It is often ironic how other aspects of my life encourage me to reflect on my experiences with ultimate.
I spoke at the Midwest Captaining Clinic in Grinnell, Iowa a few weeks back about the importance of establishing team buy-in for goals your team wants to attain at the team's pre-season meeting. This step is essential in creating support for what expectations and goals are.
Currently, I am part of a wonderful student project in my planning program at Iowa, where we are mapping renewable energy capacity at the urban scale (4x4 meter resolution), calculating return on investment (optimizing across three technologies: solar, wind, and ground source heat pumping) and performing policy analysis for Dubuque, Iowa. There have been many questions as to why our group is so successful in this project throughout the year, thus far, especially since we combine a wide variety of individuals with various skill sets and expertise that don't necessarily directly relate to "renewable energy mapping and policy."
I would credit our success to the ability to clearly define the expectations of our project on DAY 1. When we met in Dubuque in August, we brought the goal of putting forth high quality work, worthy of presenting at the National Planning Conference in Los Angeles this spring (the premier planning conference in the world). We wanted to publish an article in a highly regarded scholarly-reviewed journal. This is the equivalent to making finals at college nationals in the planning realm.
With that goal in mind and having full group buy-in to this particular goal, a lofty one, but attainable, the expectations became high from the beginning. People question as to whether or not our faculty advisor is actually performing our work. Clearly, he doesn't have the time aside from his own teaching and research to do our project too. But he sets us up by helping us find the tools to succeed. Pointing us in the direction of software tools and ideas for data, but not actually attaining any of the data, mapping anything, or performing analysis. Leadership is important, but having everyone buy-in to our expectations, we are able to make the most out of the leadership tools he provides. We by no means have the personnel who are the best at all the aspects of the project, but work together playing to our strengths, with the goal of producing something worthy of our expectations. This propels us to some incredibly impressive results.
I'll illustrate this with a comparison to Flywheel's phenomenal post-season run at the 2011 College Championships.
By no means did Flywheel dominate the competition all year round. They did not have the most talented players in the college game. They had capable players with a lot of talent, but I would say that personnel wise, Oregon should have outmatched them in the semis (having played both teams last season, that is my opinion, anyways).

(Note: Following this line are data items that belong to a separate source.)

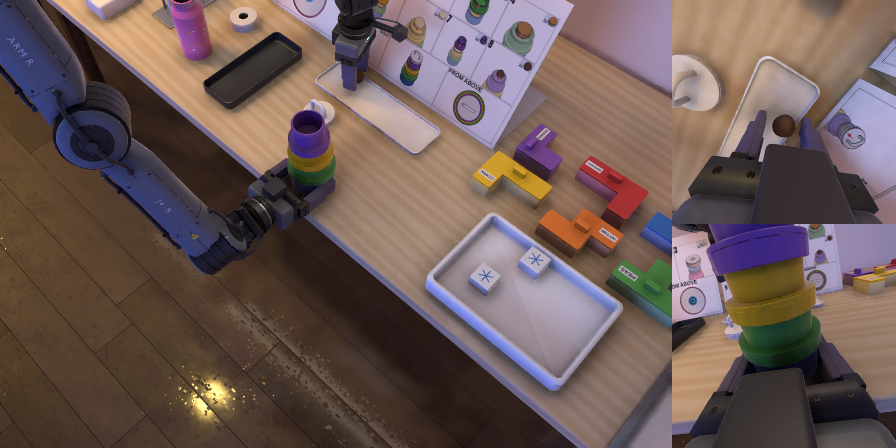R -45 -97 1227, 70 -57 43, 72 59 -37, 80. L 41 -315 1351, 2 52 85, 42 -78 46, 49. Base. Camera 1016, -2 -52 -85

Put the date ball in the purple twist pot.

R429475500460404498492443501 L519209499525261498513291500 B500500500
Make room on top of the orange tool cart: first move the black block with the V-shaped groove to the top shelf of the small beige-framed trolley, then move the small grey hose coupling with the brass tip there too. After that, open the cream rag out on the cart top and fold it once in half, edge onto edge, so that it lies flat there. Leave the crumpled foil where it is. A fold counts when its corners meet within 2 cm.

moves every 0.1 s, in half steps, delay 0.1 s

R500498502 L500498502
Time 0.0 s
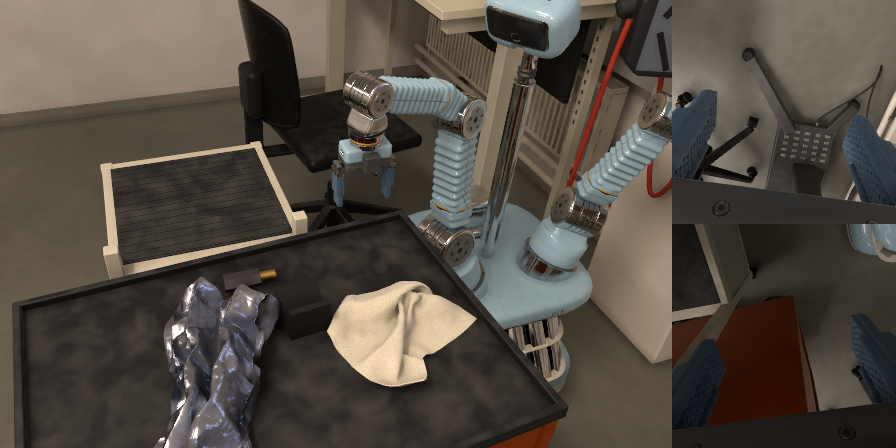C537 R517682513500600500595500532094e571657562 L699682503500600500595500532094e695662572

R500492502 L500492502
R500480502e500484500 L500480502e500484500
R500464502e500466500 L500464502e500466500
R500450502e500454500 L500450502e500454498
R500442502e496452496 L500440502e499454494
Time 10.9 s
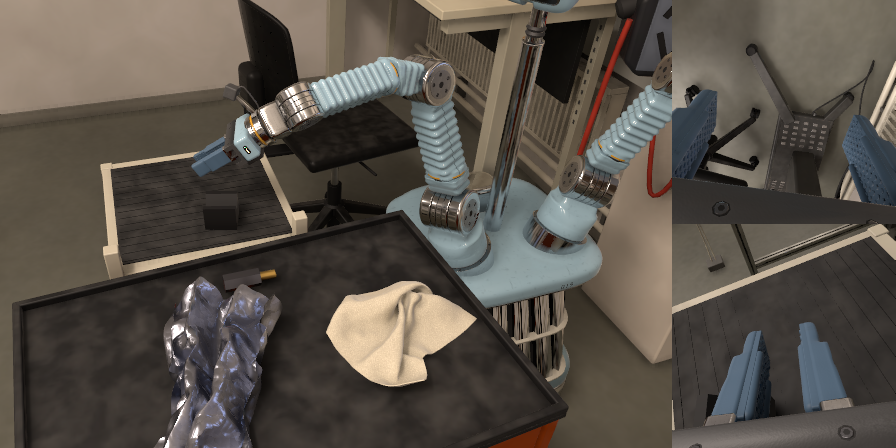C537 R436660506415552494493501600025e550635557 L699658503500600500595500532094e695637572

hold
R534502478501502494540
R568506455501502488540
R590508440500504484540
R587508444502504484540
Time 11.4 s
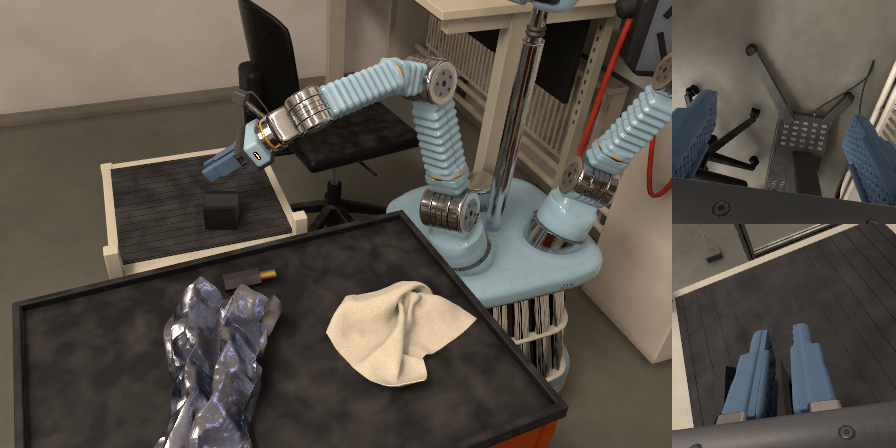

Flywheel had great leadership who gave their players the best opportunities to work towards their goal of winning nationals, but their leadership did not WIN the semi-final game for them alone. One thing that their captains were vocal about, was that the expectations were high from day one, and they had total team buy in to work hard to achieve that goal. Everyone contributed the effort and time to produce the results that they wanted. Yes, they had talented players...but it was their ability to learn their strengths and play to those strengths that they prevailed last season. They had a plan and the committed to it, wholeheartedly, and believed they could achieve it.
We saw it in other teams like Colorado College. I think we'll see it out of teams this season (Sonoma State and Central Florida are two that stick out right now).
It's not to say that every team or group can set these expectations and meet them. But if you have the personnel capabilities and leadership who can establish buy in to high expectations that accompany the skills, a commitment throughout the ENTIRE project/season, and a willingness to see it through, big things can happen.
Expectations and goals have to be REALISTIC. They were realistic for Michigan and Colorado College last season. They committed and achieved goals. Regardless of whether or not YOU THINK they should have been there, they were. It doesn't matter why or how they got there, they did. They were able to put their money where their mouths were, and you weren't. It doesn't matter if you beat them earlier in the season, because they won when it mattered and you didn't. Haters are going to hate, always, in no matter what you do.
You have two options: let it get to you, or keep doing what you're doing. It's hard to completely be ignorant to what they're saying. It's okay to know what they are saying, but it shouldn't get you down. It should motivate you to work hard and achieve your goals and raise your expectations. They're talking because they are jealous of your success. Give them something to keep talking about.
I'm hoping that 2k12 will bring just as much upset and success stories as last season did. Keep giving us something to be excited about, because your successes inspire others to step up their game. It gives them hope that they can set their expectations high (but realistic), and have the opportunity to achieve their goals if they fully commit.